7. THE TOMB HAS BEEN GUARDED 24/7 SINCE 1937. 

Tomb Guards come from the 3rd U.S. Infantry Regiment "The Old Guard". Serving the U.S. since 1784, the Old Guard is the oldest active infantry unit in the military. They keep watch over the memorial every minute of every day, including when the cemetery is closed and in inclement weather.

8. BECOMING A TOMB GUARD IS INCREDIBLY DIFFICULT.

Members of the Old Guard must apply for the position. If chosen, the applicant goes through an intense training period, in which they must pass tests on weapons, ceremonial steps, cadence, military bearing, uniform preparation, and orders. Although military members are known for their neat uniforms, it’s said that the Tomb Guards have the highest standards of them all. A knowledge test quizzes applicants on their memorization—including punctuation—of 35 pages on the history of the Tomb. Once they’re selected, Guards “walk the mat” in front of the Tomb for anywhere from 30 minutes to two hours, depending on the time of year and time of day. They work in 24-hour shifts, however, and when they aren’t walking the mat, they’re in the living quarters beneath it.
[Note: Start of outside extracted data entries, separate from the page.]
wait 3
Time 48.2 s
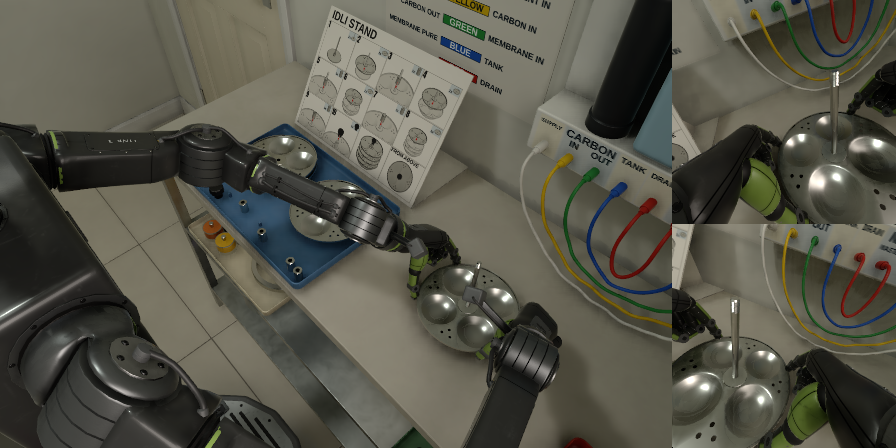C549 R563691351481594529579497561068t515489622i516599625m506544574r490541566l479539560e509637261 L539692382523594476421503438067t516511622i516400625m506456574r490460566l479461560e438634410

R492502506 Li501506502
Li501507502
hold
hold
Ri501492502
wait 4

This gives the sentinels time to complete training and prepare their uniforms, which can take up to eight hours.

9. THE HONOR IS ALSO INCREDIBLY RARE.

The Tomb Guard badge is the least awarded badge in the Army, and the second least awarded badge in the overall military. (The first is the astronaut badge.) Tomb Guards are held to the highest standards of behavior, and can have their badge taken away for any action on or off duty that could bring disrespect to the Tomb. And that’s for the entire lifetime of the Tomb Guard, even well after his or her guarding duty is over. For the record, it seems that Tomb Guards are rarely female—only three women have held the post.
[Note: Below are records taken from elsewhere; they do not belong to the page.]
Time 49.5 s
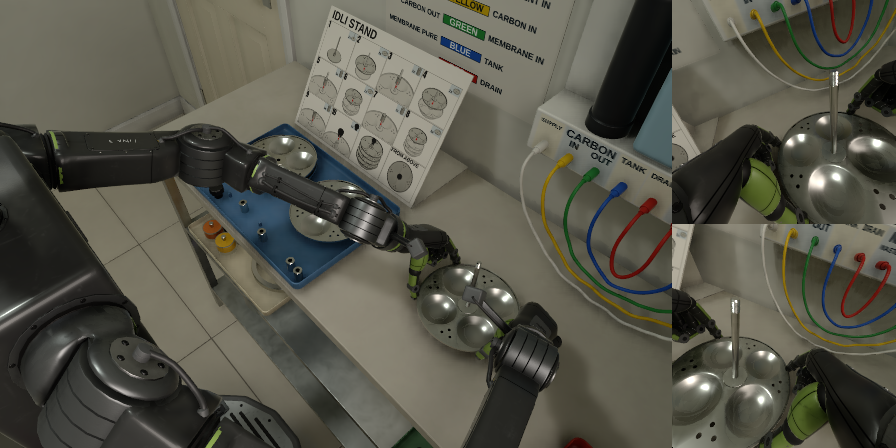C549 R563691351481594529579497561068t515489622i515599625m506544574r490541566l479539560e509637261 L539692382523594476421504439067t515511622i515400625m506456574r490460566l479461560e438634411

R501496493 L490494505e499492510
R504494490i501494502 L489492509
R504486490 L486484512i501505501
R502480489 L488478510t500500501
10. THE STEPS THE GUARDS PERFORM HAVE SPECIFIC MEANING.

Everything the guards do is a series of 21, which alludes to the 21-gun salute. According to TombGuard.org:

The Sentinel does not execute an about face, rather they stop on the 21st step, then turn and face the Tomb for 21 seconds. They then turn to face back down the mat, change the weapon to the outside shoulder, mentally count off 21 seconds, then step off for another 21 step walk down the mat. They face the Tomb at each end of the 21 step walk for 21 seconds. The Sentinel then repeats this over and over until the Guard Change ceremony begins.